Why PostgreSQL is not that popular as MySQL?
I am just start look at PostgreSQL for our Redhat Linux.
I am wonder why most of people choose MySQL in Linux
world rather than PostgreSQL? PostgreSQL has 15 years
history (I never know that before) which is much longer
than MySQL. Also PostgreSQL supports a lot of things
which MySQL has not support yet.
--
Why we want to teach our babies to talk and walk,
then later we tell them "sit down!", "be quiet!" ?
Democracy is not a better way for a solution,
it is just another way to spread the blames.

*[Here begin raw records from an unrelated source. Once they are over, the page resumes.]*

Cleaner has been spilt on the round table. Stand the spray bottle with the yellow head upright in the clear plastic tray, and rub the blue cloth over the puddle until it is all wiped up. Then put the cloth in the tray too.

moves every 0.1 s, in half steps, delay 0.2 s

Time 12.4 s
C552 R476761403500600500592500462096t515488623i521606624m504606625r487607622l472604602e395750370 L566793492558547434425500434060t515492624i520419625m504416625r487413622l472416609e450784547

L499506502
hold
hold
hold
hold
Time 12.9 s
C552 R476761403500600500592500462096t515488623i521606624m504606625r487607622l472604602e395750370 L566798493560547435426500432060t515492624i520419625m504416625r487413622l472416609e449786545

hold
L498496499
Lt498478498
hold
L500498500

Raymond Chui <raymond.chui@noaa.gov> writes:
I am just start look at PostgreSQL for our Redhat Linux.
I am wonder why most of people choose MySQL in Linux
world rather than PostgreSQL? PostgreSQL has 15 years
history (I never know that before) which is much longer
than MySQL. Also PostgreSQL supports a lot of things
which MySQL has not support yet.
Postgres, yes. PostgreSQL, no. PostgreSQL was a new project with
Postgres95 as a starting point. Postgres95 was an attempt to put an
SQL front-end on Postgres. AFAIK, most all of the Postgres code was
jettisoned early on for performance reasons. That makes PostgreSQL
roughly five years old, code-wise.
I still have a Postgres95 tree in CVS before the PostgreSQL fork to
prove it, too! ;)
--
Forte International, P.O. Box 1412, Ridgecrest, CA 93556-1412
Ronald Cole <ronald@forte-intl.com> Phone: (760) 499-9142
President, CEO Fax: (760) 499-9152
My GPG fingerprint: C3AF 4BE9 BEA6 F1C2 B084 4A88 8851 E6C8 69E3 B00B
Raymond Chui <raymond.chui@noaa.gov> writes:
I am just start look at PostgreSQL for our Redhat Linux.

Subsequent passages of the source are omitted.